Le Quotidien du médecin - Vous expliquez dans votre ouvrage que l’information sur les toxiques fait défaut, qu’elle est souvent fondée sur des données fournies par les industriels, ou est encore au stade d’ébauche. Sur quelles sources vous êtes vous donc appuyé pour établir ce guide ?
Dans ma pratique clinique, je fais des exposés aux femmes enceintes, mal protégées contre les toxiques alimentaires, cosmétiques et environnementaux.
Pour la rédaction de ce livre, je me suis appuyé sur des documents scientifiques, notamment repérés via la veille du Réseau environnement santé (RES). J’ai aussi échangé avec des experts comme Bernard Petit (ancien chimiste dans l’industrie), André Picot, du centre national de recherche scientifique (CNRS), Marie Grosman, agrégée en biologie, André Cicollela et d’autres chercheurs, notamment de l’INSERM.
En toxicologie, lorsqu’émergent des doutes scientifiques, nous médecins, ne pouvons dire à nos patients : « revenez dans 10 ans j’en saurais plus ». Il faut immédiatement prendre des précautions et c’est pourquoi ce livre donne des solutions pratiques. Il fait la synthèse de ce que les médecins devraient savoir pour conseiller leurs patients.
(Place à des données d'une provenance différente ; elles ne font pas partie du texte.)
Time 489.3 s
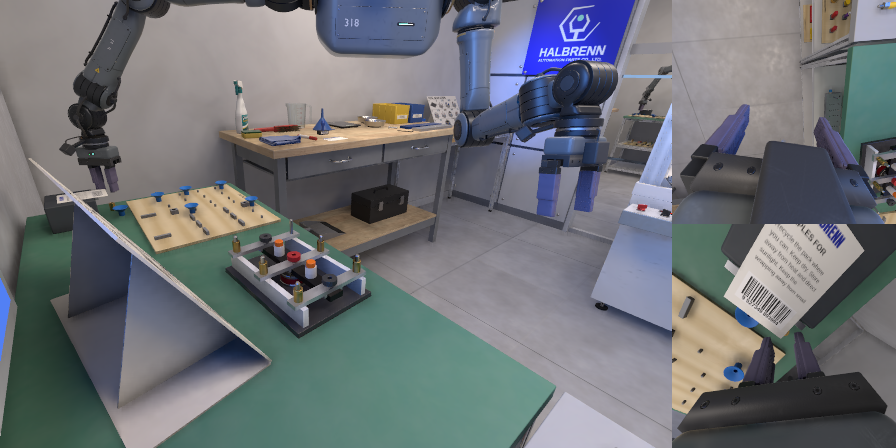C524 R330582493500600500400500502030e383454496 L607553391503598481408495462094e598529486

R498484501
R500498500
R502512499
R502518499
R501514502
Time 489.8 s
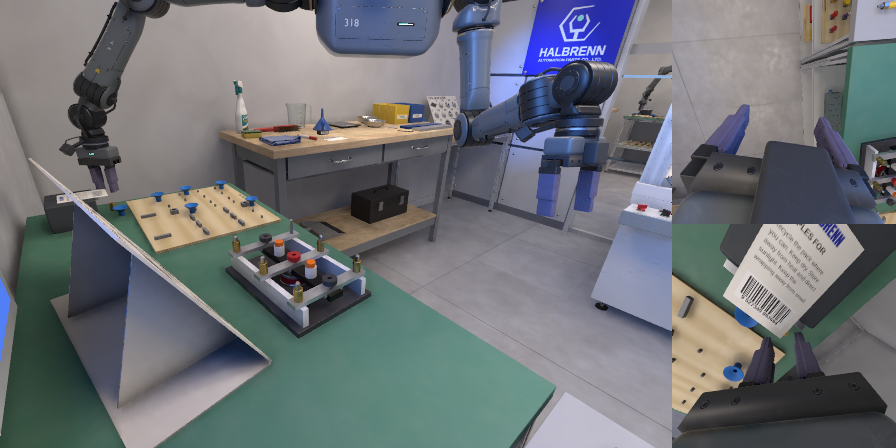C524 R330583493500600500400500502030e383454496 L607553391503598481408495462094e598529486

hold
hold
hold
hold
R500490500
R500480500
L’idée est de diffuser une hygiène chimique, comme a pu se développer au temps de Pasteur une hygiène contre les microbes, qui a permis d’éradiquer la peste et le choléra. C’est la prévention qui marche !
Le « livre antitoxique » donne des recommandations aux consommateurs, comme ne pas absorber plus de 3 additifs. D’un autre côté, vous reconnaissez que nous sommes envahis par les substances chimiques. Quelle peut être l’efficacité d’actions individuelles ?
Il est possible de limiter l’exposition aux produits de synthèse. Quelque 100 000 molécules de synthèses ont été créées. Selon un rapport parlementaire, seulement 3 % des substances chimiques ont été correctement étudiées, tandis que pour 21 %, il n’existe aucune donnée.
Vous vantez les mérites du Bio. L’efficacité de ce mode de consommation est-elle démontrée ?
Le bio permet de limiter de facto l’exposition aux substances chimiques, même si le « tout bio » n’existe plus, car la pollution se dépose partout. Faut-il tout acheter bio ? Pas forcément, mais au moins des produits frais et non transformés. Si on choisit des fruits, légumes, œufs et produits laitiers bio, on limite probablement le risque d’exposition de 80 %. On peut arriver à budget constant à acheter bio en éliminant les produits inutiles et parfois bourrés d’additifs, comme certains biscuits, sodas, ou produits de nettoyages très chers, qui peuvent eux être remplacés par du bicarbonate de soude. Les pouvoirs publics doivent changer la fiscalité alimentaire. Ils devraient taxer très lourdement les produits denses sur le plan calorique (saucisses, chips, gâteaux industriels...) et subventionner les agriculteurs pour que les fruits et légumes soient moins chers.
Vous portez un regard très critique sur les autorités. Plusieurs signaux indiquent un changement. À la suite du rapport de l’ANSES sur le bisphénol A, la ministre de l’écologie Delphine Batho a annoncé qu’elle proposerait à la commission européenne de l’interdire dans les tickets thermiques...
Je dénonce un laxisme patent des pouvoirs publics. On s’est aperçu par exemple que les coiffeuses et les femmes de ménage avaient tendance à avoir plus d’enfants malformés que les autres femmes à cause des produits qu’elles manipulent. Il n’y a eu aucune recommandation ! Ce n’est pas la dose qui fait le poison, mais le moment de l’exposition. L’ANSES va actuellement dans le bon sens. Mais l’Europe n’est pas à la hauteur des demandes de protection des consommateurs au niveau sanitaire. Les méthodes de travail des agences européennes peuvent poser problème. La France doit être force de proposition.